For most customer research, you’re rarely able to measure the attitudes or behaviors of everyone.
Instead you take a sample of your customers and use this sample to make inferences about the rest of your customers.
Even if you’re in a situation where you can collect data from all current customers, it’s not possible to collect data from future customers. So current customers are in a sense a sample of future customers as well.
While sampling is efficient and statistically sound, it comes with some risks. Here are five steps to help reduce some of the risks and make sampling your customer more effective.
1. Identify the Segments
Few customer populations are a homogenous group of people. You can usually group customers by how they think and behave toward a product or service. Some common segments include:
- New versus repeat
- Renters versus owners
- High income versus low income
- Frequent versus infrequent purchasers
- Men versus women
- Domestic versus international
This step sets you up to successfully segment your customers. When you’ve properly segmented your customers, you can then appropriately pick a representative number of customers from each segment (step 2). When you can’t proportionally sample, you can use weighting approaches to offset underrepresented groups.
2. Verify Representatives
Far more important than the number of customers in your sample is the type of customer in your sample. Collecting data from a lot of people about their sentiments toward the home buying experience, for example, won’t make much sense if the people you collect data from never bought a home.
While the type of variables and segments that matter the most depend on the context, when measuring how customers use products and websites we find that prior experience with the brand, product, and domain have a large influence and should be a factor in determining representativeness.
To help establish representativeness, use multiple sources of data to help establish your sampling strategy and verify the sample you eventually get is representative. Data sources can include existing customer research (such as transaction records or prior surveys) as well as third-party published industry data and demographics of your customers.
3. Compute the Sample Size
Fortunately, a sample, even a small sample, is often sufficient to tell you what you need to know about your customers.
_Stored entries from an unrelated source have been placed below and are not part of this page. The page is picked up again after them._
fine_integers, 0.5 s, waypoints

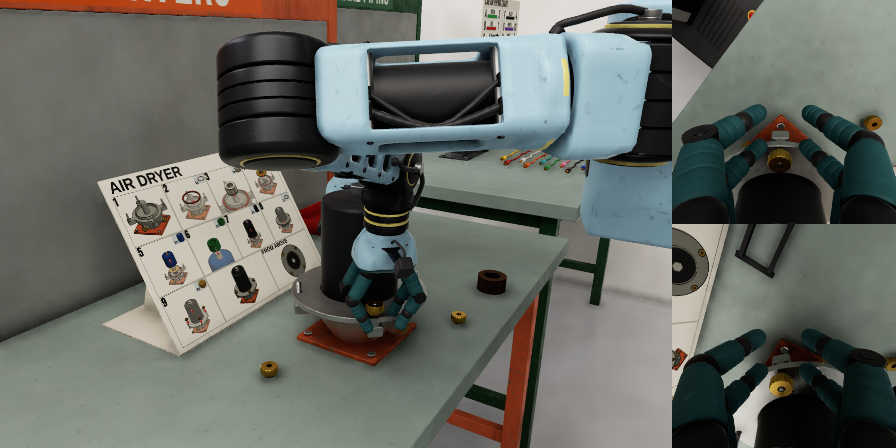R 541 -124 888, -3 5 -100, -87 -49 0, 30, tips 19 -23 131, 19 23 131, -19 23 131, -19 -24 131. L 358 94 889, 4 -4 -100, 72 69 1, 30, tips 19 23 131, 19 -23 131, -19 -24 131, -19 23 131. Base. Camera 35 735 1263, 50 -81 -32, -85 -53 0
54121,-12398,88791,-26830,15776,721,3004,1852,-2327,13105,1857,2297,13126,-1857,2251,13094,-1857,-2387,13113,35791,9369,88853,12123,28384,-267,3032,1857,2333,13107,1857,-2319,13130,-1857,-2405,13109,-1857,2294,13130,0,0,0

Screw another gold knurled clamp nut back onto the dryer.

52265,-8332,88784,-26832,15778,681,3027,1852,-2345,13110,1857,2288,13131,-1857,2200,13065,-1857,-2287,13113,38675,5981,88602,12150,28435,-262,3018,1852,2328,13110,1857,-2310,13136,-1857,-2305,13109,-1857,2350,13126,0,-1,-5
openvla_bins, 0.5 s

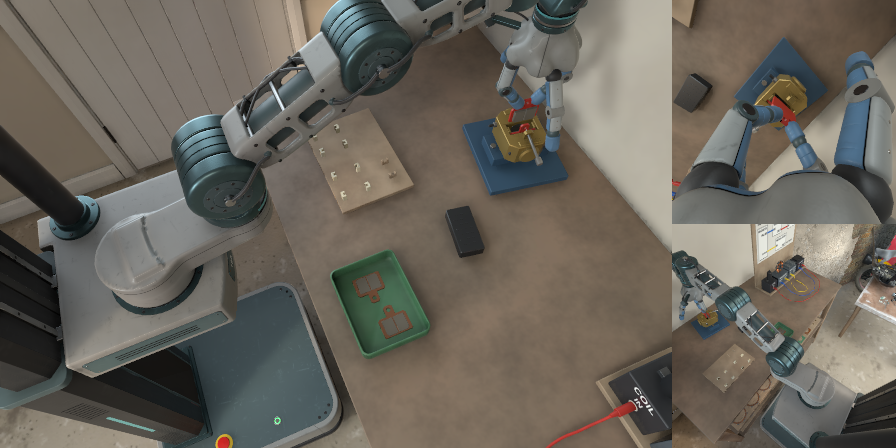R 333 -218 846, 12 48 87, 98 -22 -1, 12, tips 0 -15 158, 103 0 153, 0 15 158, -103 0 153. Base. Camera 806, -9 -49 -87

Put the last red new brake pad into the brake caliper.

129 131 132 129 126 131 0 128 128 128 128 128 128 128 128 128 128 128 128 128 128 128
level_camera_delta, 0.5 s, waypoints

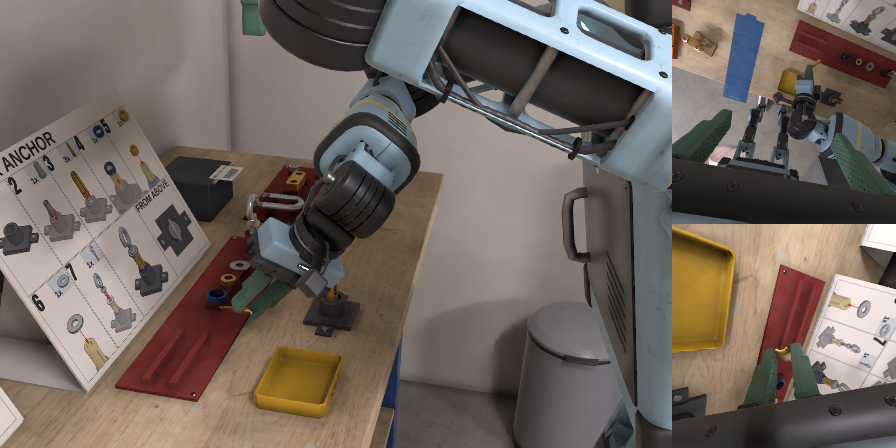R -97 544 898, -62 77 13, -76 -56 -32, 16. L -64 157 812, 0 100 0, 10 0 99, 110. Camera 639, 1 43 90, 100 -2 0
Sample size questions bewilder most people, and for good reason—the computations involve several unknowns that have to be estimated. Even the best sample size estimates use assumptions, many of which don’t pan out.
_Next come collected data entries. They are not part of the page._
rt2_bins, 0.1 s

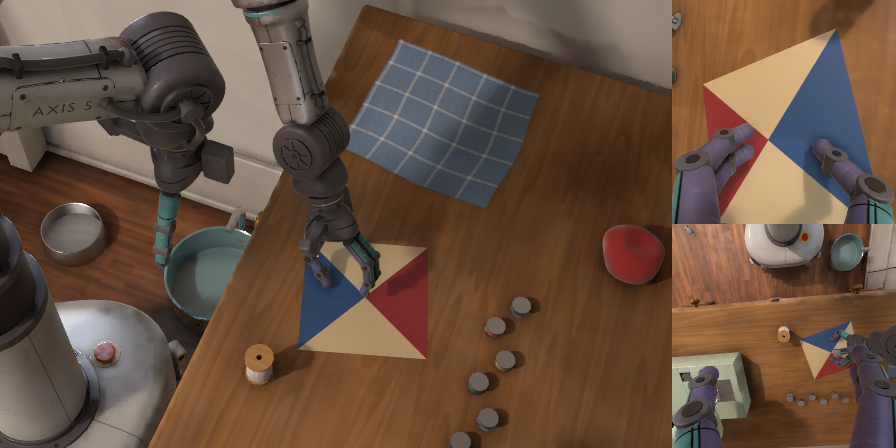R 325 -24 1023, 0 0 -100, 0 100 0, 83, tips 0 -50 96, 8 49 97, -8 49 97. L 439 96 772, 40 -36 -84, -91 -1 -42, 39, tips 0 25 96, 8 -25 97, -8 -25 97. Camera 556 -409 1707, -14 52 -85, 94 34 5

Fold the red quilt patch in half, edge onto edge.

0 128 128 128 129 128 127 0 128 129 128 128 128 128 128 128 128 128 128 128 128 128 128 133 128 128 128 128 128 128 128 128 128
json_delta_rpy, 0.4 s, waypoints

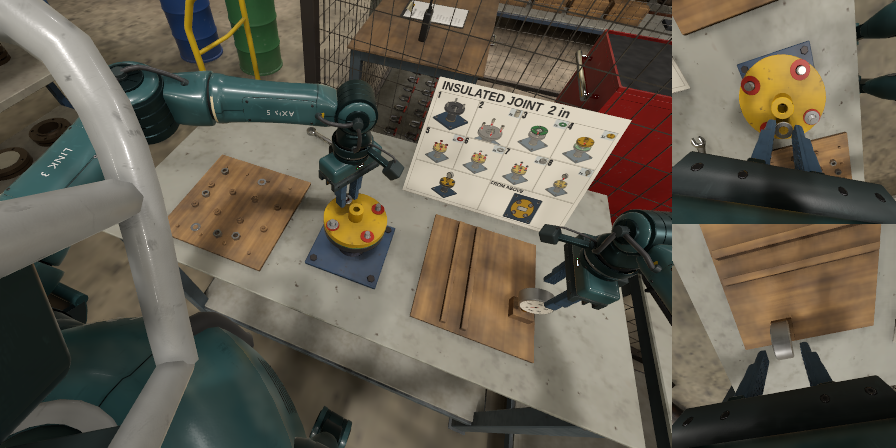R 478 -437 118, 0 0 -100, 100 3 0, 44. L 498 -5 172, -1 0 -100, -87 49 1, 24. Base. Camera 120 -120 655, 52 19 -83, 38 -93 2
The sample size you need will depend primarily on whether you’re making a comparison, discovering problems or insights, or estimating the prevalence of an attribute in the customer population (more on finding the right sample size).
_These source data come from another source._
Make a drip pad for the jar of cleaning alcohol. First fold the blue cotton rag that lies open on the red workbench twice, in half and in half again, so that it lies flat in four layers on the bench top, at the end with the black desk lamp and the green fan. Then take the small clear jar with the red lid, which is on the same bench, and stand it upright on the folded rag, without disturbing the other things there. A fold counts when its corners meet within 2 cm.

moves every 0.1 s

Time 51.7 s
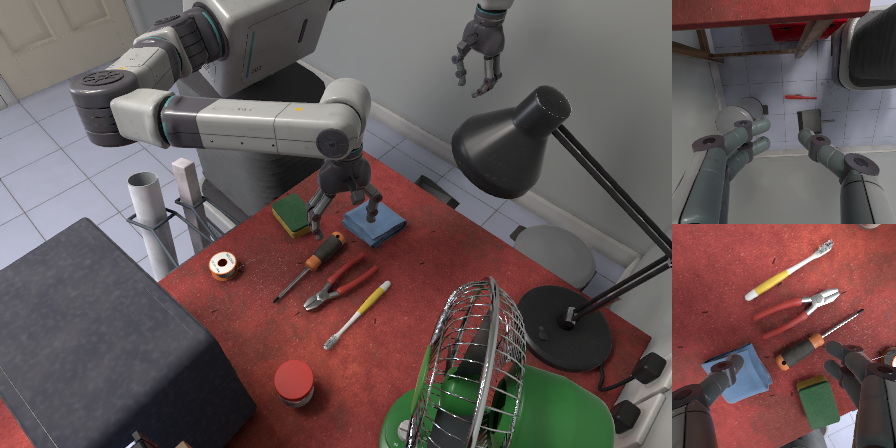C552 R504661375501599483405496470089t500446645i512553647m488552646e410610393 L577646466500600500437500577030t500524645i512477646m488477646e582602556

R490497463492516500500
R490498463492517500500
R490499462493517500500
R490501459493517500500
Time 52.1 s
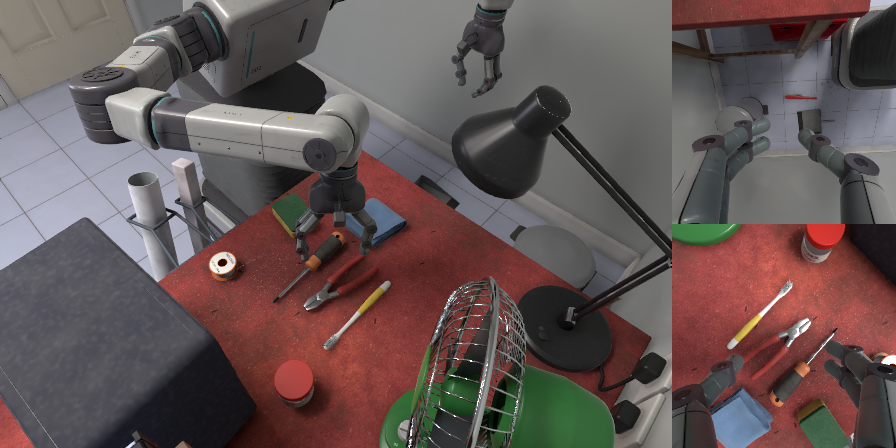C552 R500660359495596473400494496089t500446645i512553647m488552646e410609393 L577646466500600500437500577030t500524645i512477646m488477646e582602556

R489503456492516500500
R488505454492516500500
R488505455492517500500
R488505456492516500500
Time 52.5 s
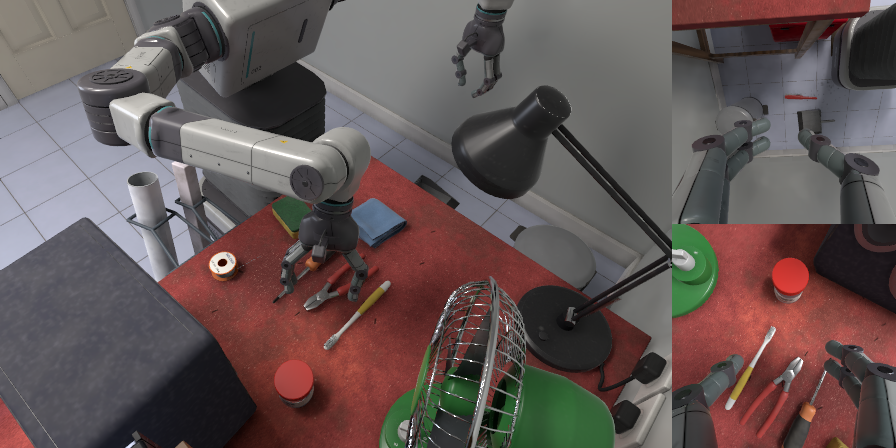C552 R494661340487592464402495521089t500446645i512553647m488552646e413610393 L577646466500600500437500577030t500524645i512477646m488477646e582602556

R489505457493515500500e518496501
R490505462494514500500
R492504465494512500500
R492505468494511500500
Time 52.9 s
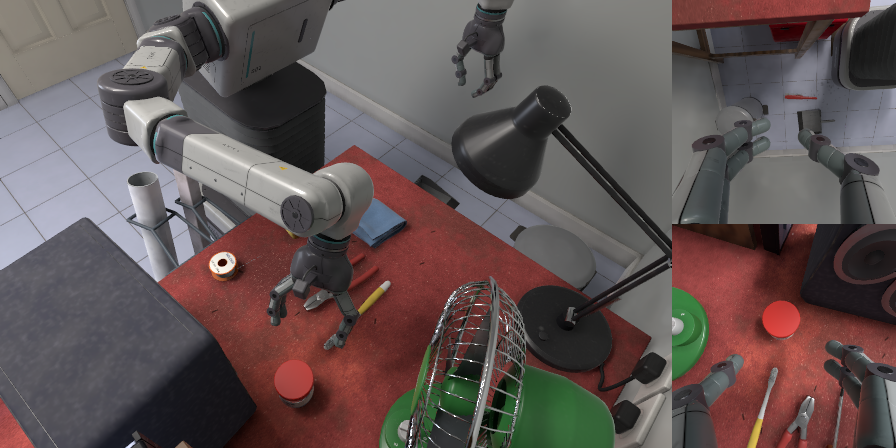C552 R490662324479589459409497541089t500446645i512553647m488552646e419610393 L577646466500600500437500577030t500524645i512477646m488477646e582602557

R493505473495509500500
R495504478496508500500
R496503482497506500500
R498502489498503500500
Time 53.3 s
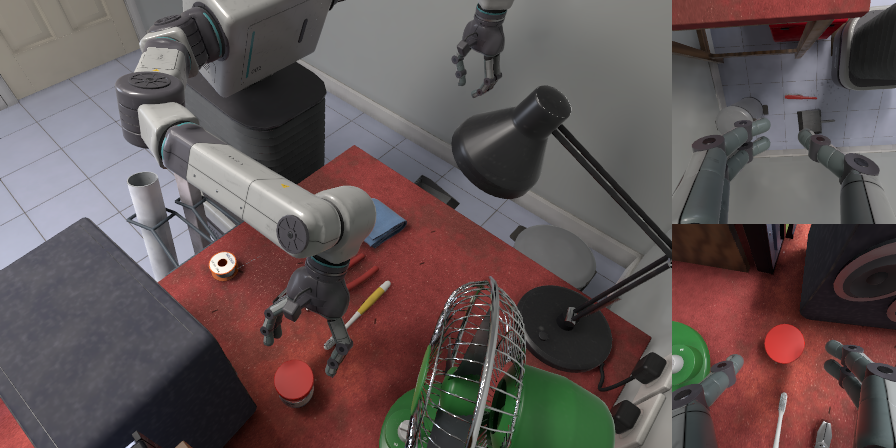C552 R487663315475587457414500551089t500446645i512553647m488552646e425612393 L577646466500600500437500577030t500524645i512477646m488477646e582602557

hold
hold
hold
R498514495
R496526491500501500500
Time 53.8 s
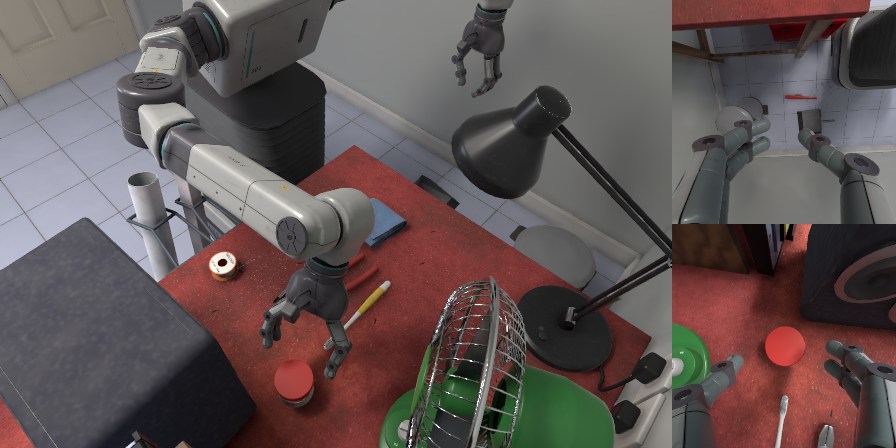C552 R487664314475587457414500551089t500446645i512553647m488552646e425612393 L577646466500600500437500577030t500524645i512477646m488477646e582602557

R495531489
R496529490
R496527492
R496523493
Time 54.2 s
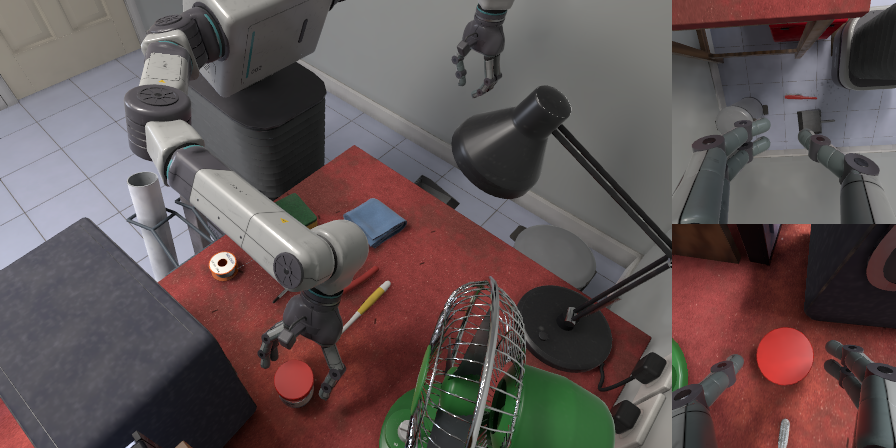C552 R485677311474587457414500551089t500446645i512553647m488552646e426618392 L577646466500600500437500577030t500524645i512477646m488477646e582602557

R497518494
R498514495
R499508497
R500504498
If you want to draw conclusions about each of the segments, then you will need to sample proportionally from each segment.
When conducting research, ideally you’ll randomly pull a selection of customers to participate. However, in my experience, such an arrangement is extremely rare. Customer research, like randomized clinical trials, has to rely on people volunteering to participate in studies and the ideal of random participation is elusive.
Fortunately, like clinical trials, all is not lost. Instead of relying on randomized participation, we use randomized assignment to help smooth out the selection bias. Randomize whenever possible (e.g. participants, response order, question order) but if you’re unable to, be aware of the often unexpected results of non-random data.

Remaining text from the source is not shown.